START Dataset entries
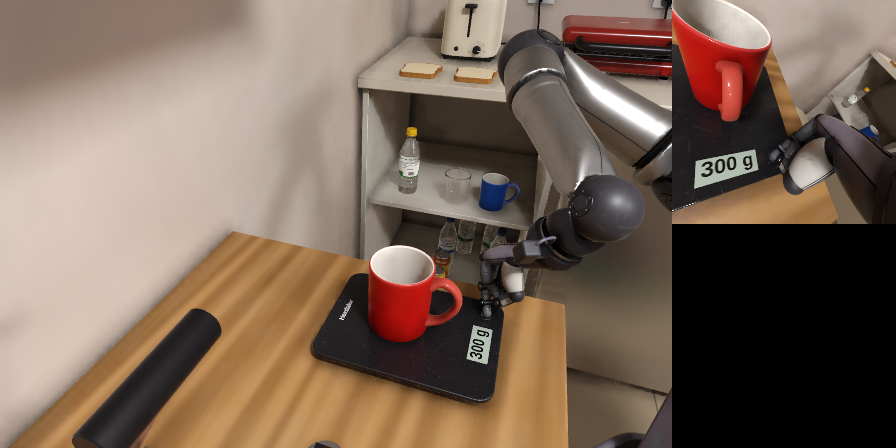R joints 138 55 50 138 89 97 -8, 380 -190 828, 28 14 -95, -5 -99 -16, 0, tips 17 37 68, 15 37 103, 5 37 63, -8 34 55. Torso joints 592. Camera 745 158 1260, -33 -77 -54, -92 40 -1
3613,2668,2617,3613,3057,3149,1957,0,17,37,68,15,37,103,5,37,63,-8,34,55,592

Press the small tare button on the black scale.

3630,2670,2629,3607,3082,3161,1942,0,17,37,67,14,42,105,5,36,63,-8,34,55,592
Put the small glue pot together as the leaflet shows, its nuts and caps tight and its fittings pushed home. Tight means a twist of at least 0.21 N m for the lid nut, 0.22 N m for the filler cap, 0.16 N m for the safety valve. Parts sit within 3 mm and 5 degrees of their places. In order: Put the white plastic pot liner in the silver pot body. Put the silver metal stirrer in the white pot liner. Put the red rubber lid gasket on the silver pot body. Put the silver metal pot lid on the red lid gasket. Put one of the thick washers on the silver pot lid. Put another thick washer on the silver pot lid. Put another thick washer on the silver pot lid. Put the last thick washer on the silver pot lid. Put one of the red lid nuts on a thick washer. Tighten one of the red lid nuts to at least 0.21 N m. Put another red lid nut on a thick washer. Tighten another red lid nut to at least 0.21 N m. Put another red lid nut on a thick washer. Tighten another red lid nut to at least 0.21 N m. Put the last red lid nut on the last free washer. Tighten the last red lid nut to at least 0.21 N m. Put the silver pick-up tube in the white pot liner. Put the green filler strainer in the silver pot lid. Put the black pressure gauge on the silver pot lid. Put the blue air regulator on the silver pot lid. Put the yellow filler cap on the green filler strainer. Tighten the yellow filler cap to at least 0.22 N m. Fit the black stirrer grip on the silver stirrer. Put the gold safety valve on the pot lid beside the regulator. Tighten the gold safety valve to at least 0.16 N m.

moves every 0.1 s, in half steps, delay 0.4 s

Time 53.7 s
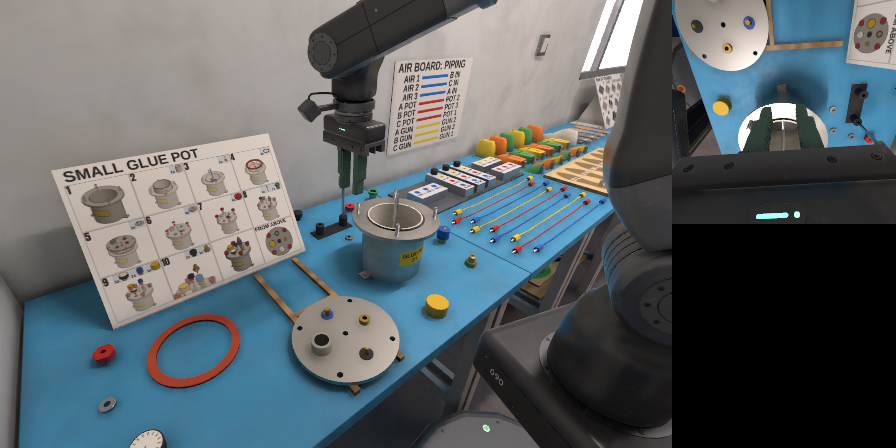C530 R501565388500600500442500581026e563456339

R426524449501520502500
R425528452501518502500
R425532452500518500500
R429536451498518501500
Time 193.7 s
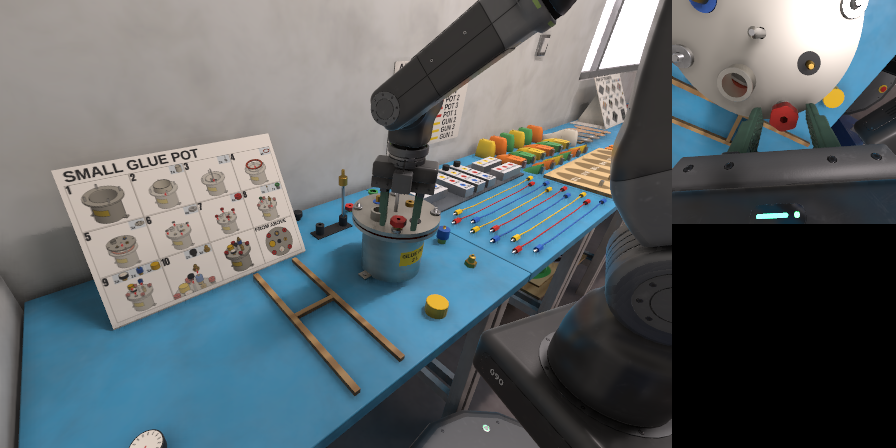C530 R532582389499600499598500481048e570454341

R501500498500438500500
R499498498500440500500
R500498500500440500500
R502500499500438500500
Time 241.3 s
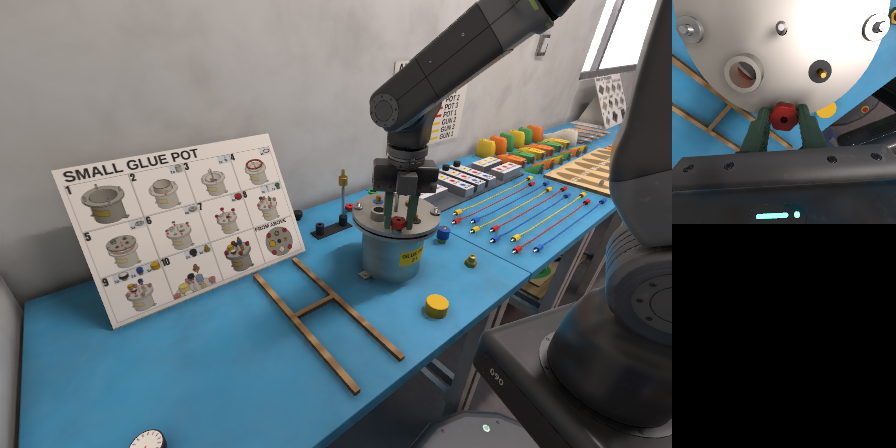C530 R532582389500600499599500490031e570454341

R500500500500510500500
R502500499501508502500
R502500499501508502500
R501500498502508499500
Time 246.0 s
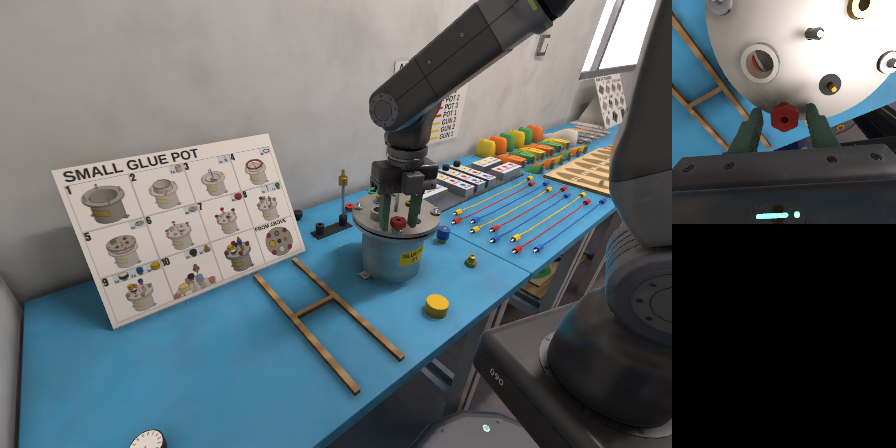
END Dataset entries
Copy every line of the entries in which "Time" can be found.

Time 53.7 s
Time 193.7 s
Time 241.3 s
Time 246.0 s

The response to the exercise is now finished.